Alkane activation at ambient temperature - Unusual selectivities, C-C, C-H bond scission vs C-C bond coupling

Availability and low cost of light alkanes (C1-C4 range) make them interesting as feedstock for commercial fuels and chemicals. However, direct conversion of lower alkanes for such purposes is a challenging problem [1]. Two commonly attempted solutions to the problem are to use oxygen and/or selective catalysts for efficient conversions. However, in the case of light alkanes (C1-C3) higher temperatures, in the range 550-850°C, are required to get appreciable alkane conversions. Activation of C-C and C-H bonds at higher temperatures, even in the presence of heterogeneous catalyst systems, tend to be initiated by homogeneous splitting of bonds, creation of radicals and radical chain reactions leading to products. High temperature alkane conversions have inherent difficulties, viz. (i) they lead to extensive, endothermic C-C and C-H bond cleavage causing formation of cracking products or coke, respectively (ii) cause loss of catalyst activity due to sintering and (iii) favor non-selective combustion of alkanes.
Alkane activation at lower temperatures, even though challenging, is very interesting from a commercial point of view. Gaseous plasma, generated by dielectric barrier discharge and which consists of energetic electrons, is reported to be able to activate hydrocarbons [2]. It is possible to generate a cold plasma at ambient conditions (atm pressure) in a micro-reactor [3]. This presentation highlights the oxidative conversion of light alkanes, C1-C3 range, in the presence of cold plasma in a microreactor. Thus, C-C and C-H bond activation at lower temperatures and its influence on products selectivities are discussed. The employed plasma microreactor consists of a Pyrex rectangular chip with microchannels dimension of 30 mm length x 5 mm width and a channel depth of 500 mm (Fig. 1).

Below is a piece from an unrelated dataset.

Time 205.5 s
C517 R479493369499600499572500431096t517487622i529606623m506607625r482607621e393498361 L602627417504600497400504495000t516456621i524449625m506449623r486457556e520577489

The temperature of the gas was firstly determined by the optical spectrum emission [4] recorded during alkanes activation and additionally monitored by inserting a thermocouple inside the micro channel outside the discharge area. Under the conditions used (1 atm, 3 W power input), the temperature was below 40ºC.

In the case of C1-C3 range alkanes and under the same conditions conversion levels of 22 mol% for propane, 15 mol% for ethane and 10 mol% for methane was observed. Most remarkably, in all the experiments, high selectivity to products with higher molecular weight than the starting hydrocarbon (coupling products) were also observed (Fig. 2). In fact, in the presence of a cold plasma, alkane molecules can be directly activated/converted via collisions with energized electrons that produce radicals for eg., C3H7• in the case of propane due to cleavage of C-H bonds (C3H8 + e- → C3H7• + HΙ + e-) [2]. This can initiate radical chain reactions and their propagation and/or termination reactions take place at ambient temperature. The presence of products containing more C atoms than the starting alkane requires C-C bond formation/coupling under the conditions present in the microreactor. Typically formation of C-C bonds is an exothermic process and therefore favored at lower temperatures. Coupling reactions between radicals also imply a decrease in entropy because the number of molecules/radicals decreases. Thus, in our studies direct homologation of alkanes is observed.

This represents an interesting novelty to directly upgrade cheap low molecular weight alkanes to commercially useful fuels and/or feedstock materials for the chemical industry.